At work the police inspector is watching the film crew. He sees Mark talk
to a psychiatrist about voyeurism and has him followed by an undercover
policeman.
Mark has a plan to heal himself. The policeman follows him to the store
where he takes the erotic pictures. Mark walks upstairs and films the
policeman (therefore he knows he is being followed) before pointing the
camera to his usual erotic model...
In the meantime Helen is looking for Mark and, not finding him, kills the time
watching one of his films: she is terrified by what she sees. Mark, returning
for his deadly mission, walks in and surprises her. He confesses. He also makes
the connection between the cruelty he experienced as a child and his obsession
as an adult: he self-psychoanalyzes. He shows Helen how he killed all those
women whom he filmed. He also equipped the camera with a mirror so that the
victim could see her own terror while he killed her.
The store owner has found the body of the erotic model and called the police.
The inspector has made the association and knows that Mark is the murderer:
but maybe that is precisely what Mark was trying to achieve by committing
such an obvious murder, especially if he knew that he was being followed.
Maybe that is precisely the therapy he wanted.
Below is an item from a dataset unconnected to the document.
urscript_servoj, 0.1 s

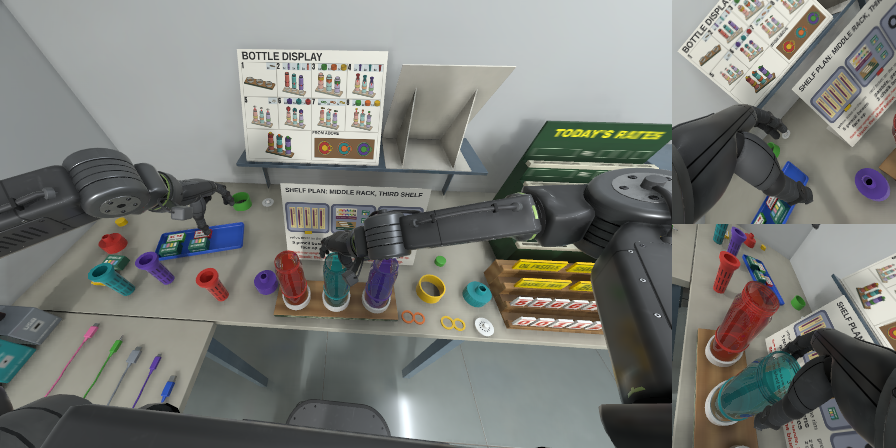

Mark hears the sirens of the police cars and runs to the window to film their
arrival. Then he points the camera to himself and pulls out the blade and
commits suicide, while Helen (who clearly really loved him) is crying powerless.
His last films were rather minor:
The Queen's Guards (1961), another military drama;
the mildly amusing They're a Weird Mob (1966);
the utterly mediocre Age Of Consent (1969), adapted from the 1935 novel by Norman Lindsay;
and The Boy Who Turned Yellow (1972).